徐达、常遇春等人瞬间炸了锅,刀锋嗡鸣,杀气暴涨。
若非朱元璋尚未发话,朱厚熜此刻恐怕已身首异处。
朱元璋的眉头也猛地一拧,眼中寒光大盛。
朱厚熜顶着那几乎要将他撕碎的杀意和斥骂,语速加快,带着一种破罐子破摔的决绝:
“陛下息怒!请听我说完!我并非冒充!我确是大明第十一位皇帝,年号嘉靖!我……并非此世之人!我是从两百多年后的嘉靖朝而来!我所处的时代……已非陛下所知的大明!”
他顾不得朱元璋和众将愈发惊怒和看疯子般的眼神,如同倒豆子般,将能说的、最离奇的部分和盘托出:
“后世大明,科技昌明!我们造出了力大无穷的蒸汽机关,驱动钢铁巨兽行走于大地。”他指了指自己破碎龙袍下露出的精钢护臂内衬。
“我们窥探了电磁的奥秘!然……天降灾厄!西方有红月妖女伊丽莎白,勾结深海邪神,驱使血肉魔物,欲灭我华夏!我率蒸汽军团与之血战……最后关头,为保我大明有生力量,我启动了结合时空之力的‘天枢共鸣仪’……醒来……便在此处!”
他喘着粗气,看着眼前一片死寂。
徐达浓眉倒竖,脸上的刀疤都在跳动:“一派胡言!什么蒸汽钢铁?什么深海邪神?我看你就是个得了失心疯的妖人!此獠满口妖言惑众,留之无用,不如……”
常遇春更是直接按住了刀柄,眼中凶光毕露。
汤和等人也纷纷摇头,眼神里充满了鄙夷和杀意。这人的话,比茶馆里说书先生编的传奇还要荒诞离奇百倍,不是疯子是什么?
朱厚熜的心沉到了谷底。他看到了朱元璋眼中那毫不掩饰的冰冷审视和……一丝厌烦。完了……他们根本不信。
然而,就在徐达等人杀意升腾,朱厚熜几乎绝望地闭上眼睛等待死亡降临的那一刻。
一直沉默的朱元璋,那如同岩石般冷硬的脸上,眉头却极其细微地……蹙了一下。
他的目光,没有离开朱厚熜的脸,反而更加锐利,仿佛要穿透皮肉,看进他的灵魂深处。

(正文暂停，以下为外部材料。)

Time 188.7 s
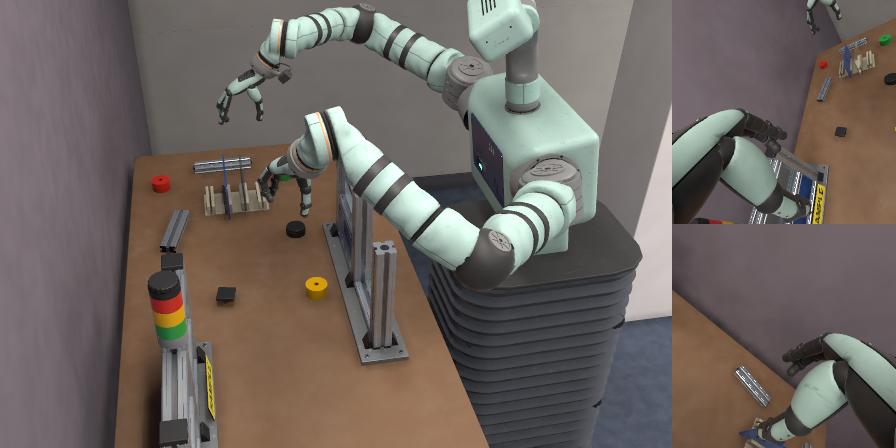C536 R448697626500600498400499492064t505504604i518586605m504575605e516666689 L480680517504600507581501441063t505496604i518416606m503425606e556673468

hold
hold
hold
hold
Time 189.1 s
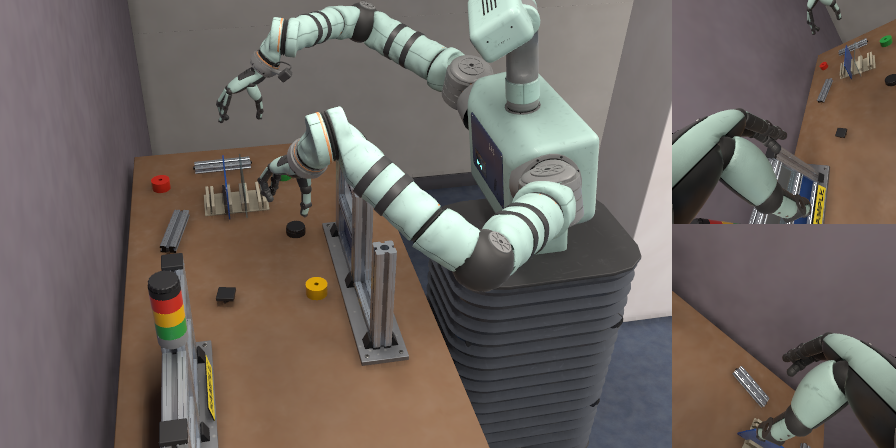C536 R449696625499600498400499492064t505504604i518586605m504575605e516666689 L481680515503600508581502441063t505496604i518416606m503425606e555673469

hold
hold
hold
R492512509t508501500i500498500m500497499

那双深陷的眼窝里,冰冷的光芒闪烁不定,似乎在急速地思考、权衡着什么。
他没有立刻下令杀人,也没有斥责朱厚熜的“疯话”。
他只是用一种低沉到几乎只有自己能听见的声音,喃喃自语了一句,目光却依旧死死锁在朱厚熜身上。